Mazzy Star – Seasons of Your Day
Back after a 17 year absence, Mazzy Star is as delightfully amorphous as ever – not that the band has an indistinct sound. Going into the opening strums of the first track, the listener might think they were hearing Spiritualized, Low, or a host of other way-laid-back, Velvet Underground influenced acts. Then, from the moment vocalist Hope Sandoval peals into the first note, there’s no doubt it’s Mazzy Star. Still, the band is still hard to describe.
Like a whisper, a lover’s sigh, or a puff of opium smoke, Sandoval’s voice has a ghostlike, laconic quality that carries you to dreamscapes you’ll vaguely remember. Sandoval is your tour guide through aural realms of free association – places where words don’t really matter. This is to say that the band’s music traverses the realms of the unconscious and precognitive rather than dealing with boring, tangible, static things like relationships or lived experience, even. I suppose this is a good thing, because the lyrics are very difficult to make out, anyway.
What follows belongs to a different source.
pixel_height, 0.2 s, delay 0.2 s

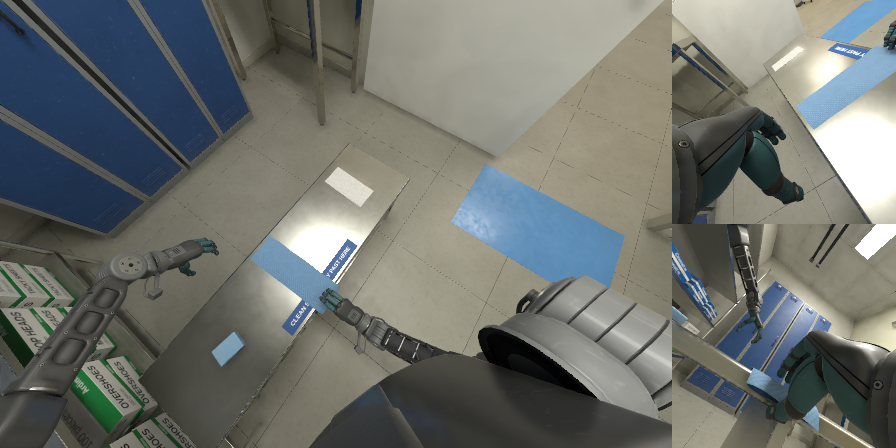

Seasons of Your Day is best heard in its entirety rather than as separate songs because the whole affair melds together into a seamless but somehow disconcerting whole.
Mazzy Star’s dreampop detours and digresses into blues, drone and Americana territories, and taken as a whole, it’s very, uh, “pretty.” It’s beautiful, in fact. But there’s the hint of strangeness, an undertone of profound sadness or menace that’s almost imperceptible. Still, there’s the faintest clue that Mazzy Star’s sweet dreams could easily veer into nightmares, depression, or the white light of nothingness. This is what gives Mazzy Star its edge, and this is why I’m glad they’re back.